Gov. Paul LePage said Thursday that he is struggling to pull together a two-year budget proposal for the Legislature in January, as state revenues appear to be on a decline and state agencies and departments request spending increases.

LePage said on a WGAN radio talk show that he is preparing spending cuts for state government, not increases.

“This is a bear of a budget, the whole premise of this budget is do no harm to the economy,” LePage said. “We are doing final spending cuts today and we are also meeting today to see what the tax structure is going to look like.”

In July, a memo from a top LePage adviser to state department heads that was leaked to the media suggested LePage would seek to eliminate as much as 20 percent of the state government’s workforce – as many as 2,300 jobs. LePage later said his intent was to eliminate vacant positions that were still being accounted for in the state’s budget.

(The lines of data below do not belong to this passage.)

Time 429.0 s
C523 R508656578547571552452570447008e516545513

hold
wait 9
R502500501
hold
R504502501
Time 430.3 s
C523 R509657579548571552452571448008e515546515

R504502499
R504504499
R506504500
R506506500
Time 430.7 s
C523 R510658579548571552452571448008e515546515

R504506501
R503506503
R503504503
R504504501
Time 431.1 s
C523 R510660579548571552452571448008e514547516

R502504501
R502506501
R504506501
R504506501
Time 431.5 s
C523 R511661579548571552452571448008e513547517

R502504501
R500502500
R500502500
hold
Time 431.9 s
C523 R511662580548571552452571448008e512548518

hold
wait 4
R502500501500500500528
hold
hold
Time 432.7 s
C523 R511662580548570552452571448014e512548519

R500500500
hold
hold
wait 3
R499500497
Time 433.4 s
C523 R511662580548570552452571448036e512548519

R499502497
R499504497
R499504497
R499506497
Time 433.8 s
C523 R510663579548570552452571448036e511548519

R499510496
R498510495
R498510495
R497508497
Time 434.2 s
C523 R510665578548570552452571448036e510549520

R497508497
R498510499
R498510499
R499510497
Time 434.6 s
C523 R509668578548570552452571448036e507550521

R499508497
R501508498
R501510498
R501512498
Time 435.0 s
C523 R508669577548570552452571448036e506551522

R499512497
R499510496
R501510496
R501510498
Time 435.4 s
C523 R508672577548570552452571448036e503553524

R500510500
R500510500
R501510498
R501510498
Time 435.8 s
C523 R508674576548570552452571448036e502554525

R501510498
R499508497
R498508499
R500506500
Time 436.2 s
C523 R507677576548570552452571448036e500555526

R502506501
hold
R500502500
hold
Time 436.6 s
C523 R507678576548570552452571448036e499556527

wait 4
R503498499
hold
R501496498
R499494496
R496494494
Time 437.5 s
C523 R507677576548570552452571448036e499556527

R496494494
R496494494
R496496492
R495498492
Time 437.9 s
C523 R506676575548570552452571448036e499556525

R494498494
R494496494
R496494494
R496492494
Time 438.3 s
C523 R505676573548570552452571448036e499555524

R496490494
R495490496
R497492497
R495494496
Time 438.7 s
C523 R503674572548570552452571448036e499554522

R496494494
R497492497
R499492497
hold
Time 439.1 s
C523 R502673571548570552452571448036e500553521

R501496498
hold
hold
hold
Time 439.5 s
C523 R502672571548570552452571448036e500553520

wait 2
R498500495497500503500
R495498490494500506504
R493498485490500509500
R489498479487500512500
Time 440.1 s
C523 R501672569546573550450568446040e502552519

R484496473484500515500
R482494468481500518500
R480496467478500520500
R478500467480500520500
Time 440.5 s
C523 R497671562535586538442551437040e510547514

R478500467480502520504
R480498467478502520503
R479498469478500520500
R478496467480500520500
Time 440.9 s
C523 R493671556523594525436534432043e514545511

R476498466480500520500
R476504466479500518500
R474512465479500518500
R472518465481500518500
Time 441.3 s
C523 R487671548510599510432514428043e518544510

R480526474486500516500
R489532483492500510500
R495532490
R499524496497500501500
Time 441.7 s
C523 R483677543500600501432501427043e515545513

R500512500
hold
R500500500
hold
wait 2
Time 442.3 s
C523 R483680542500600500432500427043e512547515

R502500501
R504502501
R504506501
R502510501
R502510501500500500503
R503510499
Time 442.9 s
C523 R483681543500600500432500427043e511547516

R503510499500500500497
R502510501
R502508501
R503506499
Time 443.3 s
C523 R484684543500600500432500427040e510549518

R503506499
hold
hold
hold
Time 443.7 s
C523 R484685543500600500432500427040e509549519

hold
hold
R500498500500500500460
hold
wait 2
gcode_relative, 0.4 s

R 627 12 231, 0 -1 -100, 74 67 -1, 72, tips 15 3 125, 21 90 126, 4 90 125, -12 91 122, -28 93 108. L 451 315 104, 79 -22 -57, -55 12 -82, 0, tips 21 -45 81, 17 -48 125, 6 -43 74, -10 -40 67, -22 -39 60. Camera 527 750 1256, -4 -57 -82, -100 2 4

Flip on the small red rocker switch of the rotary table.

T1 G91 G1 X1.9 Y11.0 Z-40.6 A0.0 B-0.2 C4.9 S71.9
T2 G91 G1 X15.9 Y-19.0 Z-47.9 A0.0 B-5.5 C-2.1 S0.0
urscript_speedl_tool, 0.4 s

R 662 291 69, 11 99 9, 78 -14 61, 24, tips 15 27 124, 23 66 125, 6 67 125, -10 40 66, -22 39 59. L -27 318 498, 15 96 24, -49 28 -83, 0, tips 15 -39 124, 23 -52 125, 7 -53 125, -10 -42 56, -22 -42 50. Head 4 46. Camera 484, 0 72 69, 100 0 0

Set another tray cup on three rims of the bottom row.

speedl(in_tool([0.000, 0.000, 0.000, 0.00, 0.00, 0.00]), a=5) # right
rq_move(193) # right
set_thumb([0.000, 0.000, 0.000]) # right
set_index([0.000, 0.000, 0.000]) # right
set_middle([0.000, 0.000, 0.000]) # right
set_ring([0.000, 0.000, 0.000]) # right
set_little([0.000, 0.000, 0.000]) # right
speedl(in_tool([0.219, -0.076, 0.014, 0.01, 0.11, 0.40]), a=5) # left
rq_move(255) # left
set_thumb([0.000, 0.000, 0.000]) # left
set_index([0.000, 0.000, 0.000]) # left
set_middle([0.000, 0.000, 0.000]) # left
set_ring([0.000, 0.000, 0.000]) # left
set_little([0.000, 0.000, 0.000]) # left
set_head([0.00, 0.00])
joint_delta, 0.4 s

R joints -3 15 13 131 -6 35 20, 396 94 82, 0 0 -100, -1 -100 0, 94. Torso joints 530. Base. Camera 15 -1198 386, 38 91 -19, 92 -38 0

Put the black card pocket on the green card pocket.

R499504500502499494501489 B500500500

This budget proposal will be LePage’s last, because he cannot seek a third term. The Legislature has enacted only one of his three previous budget proposals and has passed two others into law over his vetoes. LePage has been successful in pushing the state’s income tax lower and eliminating it for about 70,000 of the state’s lowest wage earners.

But lawmakers have been reluctant to cut the income tax further, and they offset the revenue loss from LePage’s income tax cuts by broadening the sales tax and increasing it from 5 to 5.5 percent in 2013. The increase was supposed to be temporary, but lawmakers made it permanent in 2015.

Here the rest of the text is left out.